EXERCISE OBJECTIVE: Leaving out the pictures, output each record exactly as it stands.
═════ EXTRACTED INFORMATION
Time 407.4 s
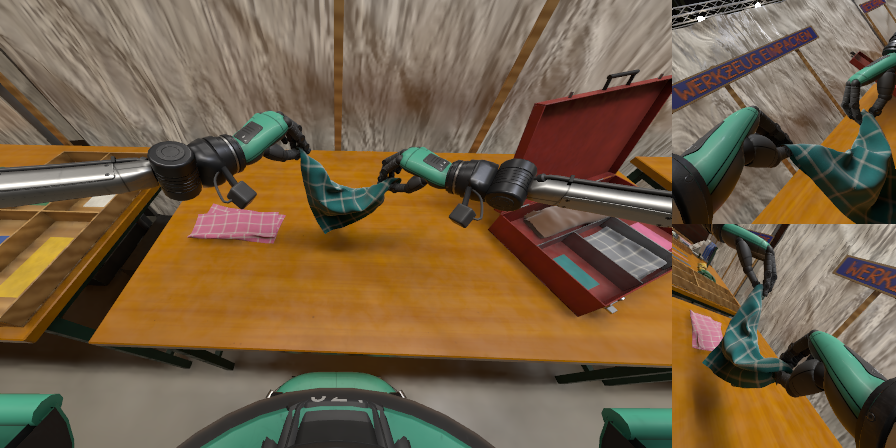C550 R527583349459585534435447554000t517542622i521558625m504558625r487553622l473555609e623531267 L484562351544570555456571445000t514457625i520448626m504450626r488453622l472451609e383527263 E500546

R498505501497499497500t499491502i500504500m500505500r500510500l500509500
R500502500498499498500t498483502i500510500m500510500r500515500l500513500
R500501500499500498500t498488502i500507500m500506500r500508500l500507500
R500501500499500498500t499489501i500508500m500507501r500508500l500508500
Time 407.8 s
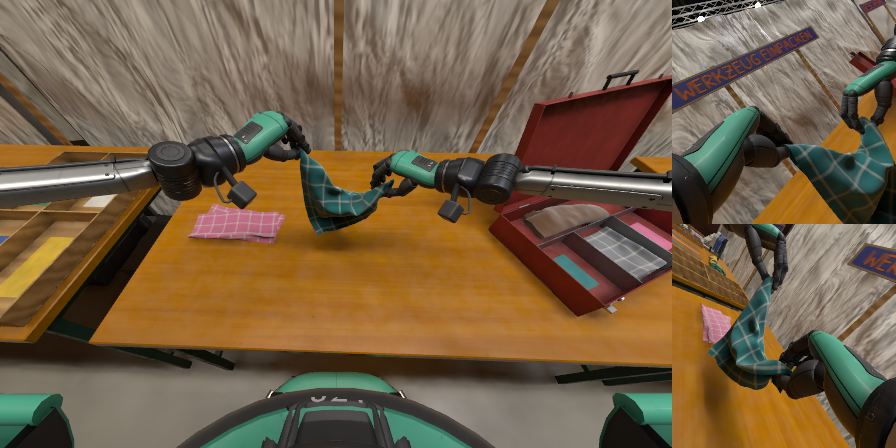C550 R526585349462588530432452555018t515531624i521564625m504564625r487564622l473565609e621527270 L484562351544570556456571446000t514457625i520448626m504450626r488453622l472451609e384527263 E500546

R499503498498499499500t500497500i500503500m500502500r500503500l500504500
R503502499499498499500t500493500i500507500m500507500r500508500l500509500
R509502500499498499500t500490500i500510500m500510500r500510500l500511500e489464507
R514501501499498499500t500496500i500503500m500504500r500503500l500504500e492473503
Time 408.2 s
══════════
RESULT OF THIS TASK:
Time 407.4 s
C550 R527583349459585534435447554000t517542622i521558625m504558625r487553622l473555609e623531267 L484562351544570555456571445000t514457625i520448626m504450626r488453622l472451609e383527263 E500546

R498505501497499497500t499491502i500504500m500505500r500510500l500509500
R500502500498499498500t498483502i500510500m500510500r500515500l500513500
R500501500499500498500t498488502i500507500m500506500r500508500l500507500
R500501500499500498500t499489501i500508500m500507501r500508500l500508500
Time 407.8 s
C550 R526585349462588530432452555018t515531624i521564625m504564625r487564622l473565609e621527270 L484562351544570556456571446000t514457625i520448626m504450626r488453622l472451609e384527263 E500546

R499503498498499499500t500497500i500503500m500502500r500503500l500504500
R503502499499498499500t500493500i500507500m500507500r500508500l500509500
R509502500499498499500t500490500i500510500m500510500r500510500l500511500e489464507
R514501501499498499500t500496500i500503500m500504500r500503500l500504500e492473503
Time 408.2 s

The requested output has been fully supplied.